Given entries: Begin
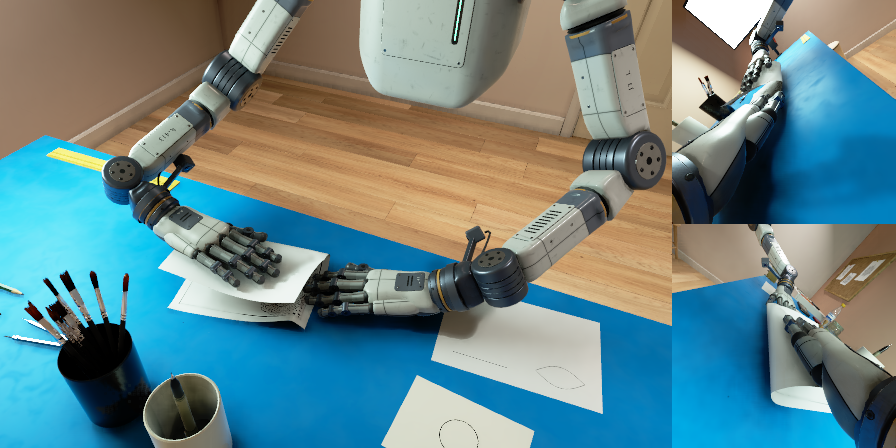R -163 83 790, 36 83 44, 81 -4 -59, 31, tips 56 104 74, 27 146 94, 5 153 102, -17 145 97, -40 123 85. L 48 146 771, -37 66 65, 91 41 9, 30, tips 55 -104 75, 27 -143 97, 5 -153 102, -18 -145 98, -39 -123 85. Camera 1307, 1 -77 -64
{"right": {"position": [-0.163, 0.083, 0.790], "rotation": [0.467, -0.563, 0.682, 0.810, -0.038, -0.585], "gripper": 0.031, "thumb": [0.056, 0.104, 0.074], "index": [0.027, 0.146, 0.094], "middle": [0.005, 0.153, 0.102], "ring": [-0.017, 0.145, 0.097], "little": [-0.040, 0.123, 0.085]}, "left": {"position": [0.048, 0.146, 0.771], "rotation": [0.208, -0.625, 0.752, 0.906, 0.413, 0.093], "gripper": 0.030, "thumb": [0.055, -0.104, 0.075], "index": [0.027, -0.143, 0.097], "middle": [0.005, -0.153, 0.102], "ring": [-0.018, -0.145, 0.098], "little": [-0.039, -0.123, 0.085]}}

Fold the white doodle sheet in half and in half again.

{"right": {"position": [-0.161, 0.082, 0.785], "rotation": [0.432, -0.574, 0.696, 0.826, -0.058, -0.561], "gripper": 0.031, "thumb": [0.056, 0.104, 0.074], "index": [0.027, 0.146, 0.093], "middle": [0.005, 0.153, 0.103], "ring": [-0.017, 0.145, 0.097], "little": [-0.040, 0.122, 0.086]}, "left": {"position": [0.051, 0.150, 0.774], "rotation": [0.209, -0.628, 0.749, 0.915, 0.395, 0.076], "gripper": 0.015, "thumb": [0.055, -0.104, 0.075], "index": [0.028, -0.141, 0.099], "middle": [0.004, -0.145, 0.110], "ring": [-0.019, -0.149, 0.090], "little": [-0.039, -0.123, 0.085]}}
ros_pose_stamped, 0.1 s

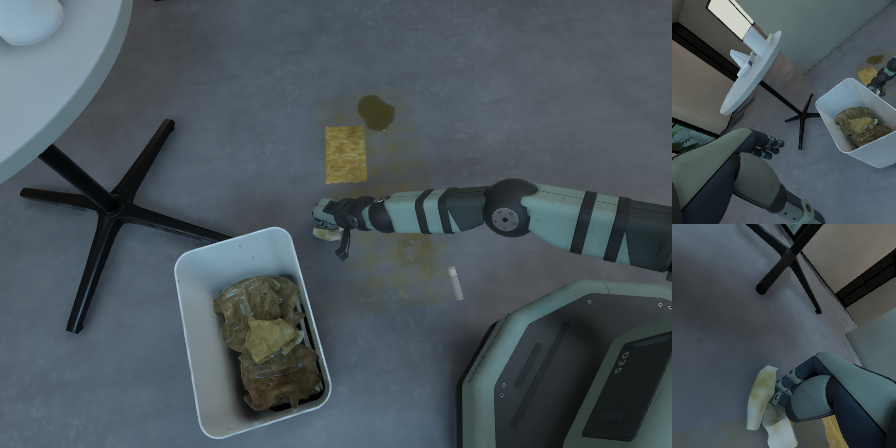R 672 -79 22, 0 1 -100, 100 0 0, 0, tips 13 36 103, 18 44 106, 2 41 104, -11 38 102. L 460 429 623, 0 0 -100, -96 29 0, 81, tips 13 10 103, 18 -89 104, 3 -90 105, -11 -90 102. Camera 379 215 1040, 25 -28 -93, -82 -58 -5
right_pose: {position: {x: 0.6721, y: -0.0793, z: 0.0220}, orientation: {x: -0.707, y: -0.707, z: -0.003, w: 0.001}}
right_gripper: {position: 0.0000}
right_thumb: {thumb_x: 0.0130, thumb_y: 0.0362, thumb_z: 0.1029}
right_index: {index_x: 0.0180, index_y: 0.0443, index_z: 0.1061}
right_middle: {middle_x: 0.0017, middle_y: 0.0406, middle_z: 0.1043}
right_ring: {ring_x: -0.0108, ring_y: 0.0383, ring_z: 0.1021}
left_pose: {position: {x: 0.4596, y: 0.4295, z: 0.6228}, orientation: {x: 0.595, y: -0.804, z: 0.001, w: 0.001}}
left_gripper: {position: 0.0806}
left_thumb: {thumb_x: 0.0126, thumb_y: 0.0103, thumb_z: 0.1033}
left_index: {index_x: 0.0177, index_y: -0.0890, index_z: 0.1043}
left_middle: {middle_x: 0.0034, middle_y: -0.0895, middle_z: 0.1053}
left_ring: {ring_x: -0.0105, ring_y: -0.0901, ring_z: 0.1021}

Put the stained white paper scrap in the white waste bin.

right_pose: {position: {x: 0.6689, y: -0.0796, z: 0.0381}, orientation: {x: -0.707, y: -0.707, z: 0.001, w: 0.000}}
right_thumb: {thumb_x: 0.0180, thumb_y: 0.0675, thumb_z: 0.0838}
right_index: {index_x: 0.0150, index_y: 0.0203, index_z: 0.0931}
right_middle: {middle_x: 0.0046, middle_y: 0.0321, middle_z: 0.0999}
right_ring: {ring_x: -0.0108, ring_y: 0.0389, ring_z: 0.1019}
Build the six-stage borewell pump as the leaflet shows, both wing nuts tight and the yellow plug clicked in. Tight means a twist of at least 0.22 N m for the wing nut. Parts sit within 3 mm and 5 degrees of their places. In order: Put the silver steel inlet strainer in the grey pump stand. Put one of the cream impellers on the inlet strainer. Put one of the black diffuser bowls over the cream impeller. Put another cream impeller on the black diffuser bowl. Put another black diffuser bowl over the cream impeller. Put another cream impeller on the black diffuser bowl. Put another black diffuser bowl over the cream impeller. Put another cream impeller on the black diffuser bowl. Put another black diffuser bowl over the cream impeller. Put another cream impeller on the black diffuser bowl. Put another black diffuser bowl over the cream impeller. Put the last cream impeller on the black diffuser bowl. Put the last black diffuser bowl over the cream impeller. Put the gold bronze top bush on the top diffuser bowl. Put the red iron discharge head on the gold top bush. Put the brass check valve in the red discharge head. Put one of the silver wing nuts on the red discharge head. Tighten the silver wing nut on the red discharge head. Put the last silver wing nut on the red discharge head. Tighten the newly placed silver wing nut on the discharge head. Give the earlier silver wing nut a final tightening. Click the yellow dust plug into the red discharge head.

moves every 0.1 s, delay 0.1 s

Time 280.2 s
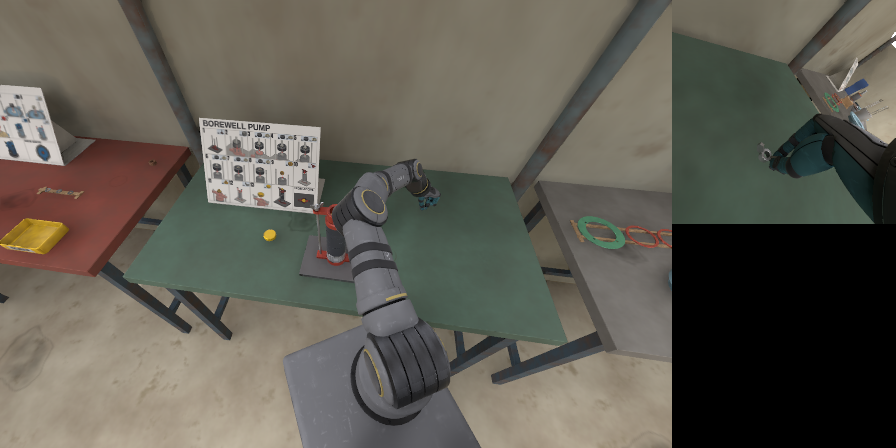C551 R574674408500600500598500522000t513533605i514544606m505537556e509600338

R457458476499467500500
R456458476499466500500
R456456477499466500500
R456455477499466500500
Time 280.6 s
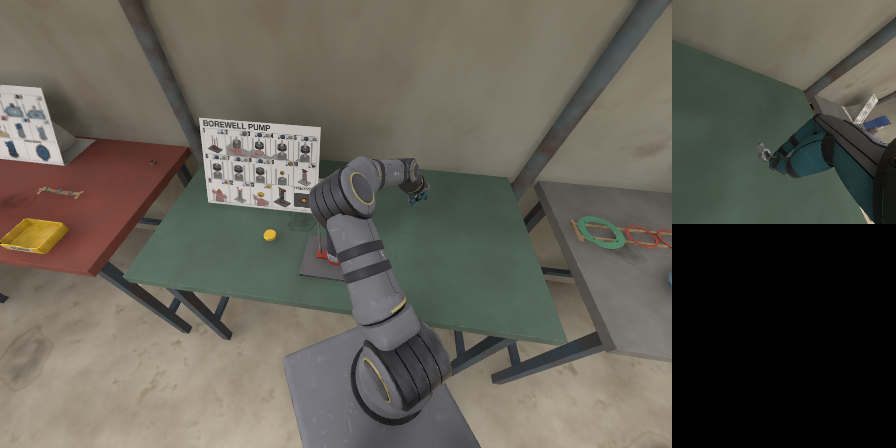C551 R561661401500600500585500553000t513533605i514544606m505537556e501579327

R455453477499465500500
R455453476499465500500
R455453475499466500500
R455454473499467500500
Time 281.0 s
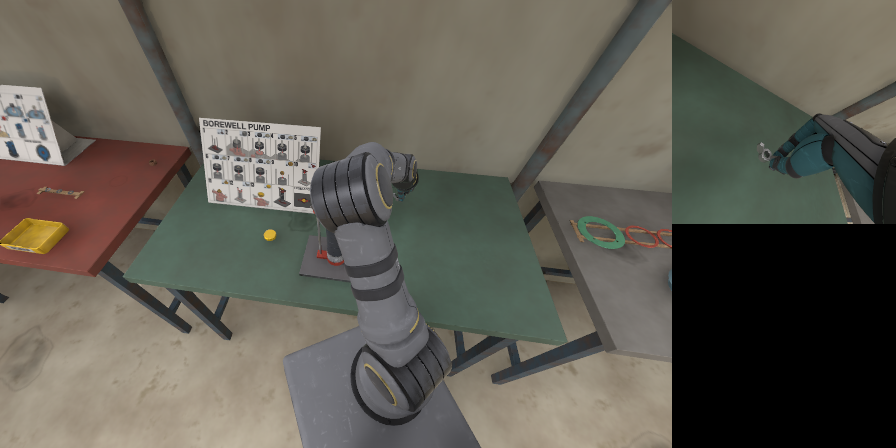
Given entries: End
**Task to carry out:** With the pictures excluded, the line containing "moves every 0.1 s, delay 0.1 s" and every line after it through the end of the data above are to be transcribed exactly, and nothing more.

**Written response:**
moves every 0.1 s, delay 0.1 s

Time 280.2 s
C551 R574674408500600500598500522000t513533605i514544606m505537556e509600338

R457458476499467500500
R456458476499466500500
R456456477499466500500
R456455477499466500500
Time 280.6 s
C551 R561661401500600500585500553000t513533605i514544606m505537556e501579327

R455453477499465500500
R455453476499465500500
R455453475499466500500
R455454473499467500500
Time 281.0 s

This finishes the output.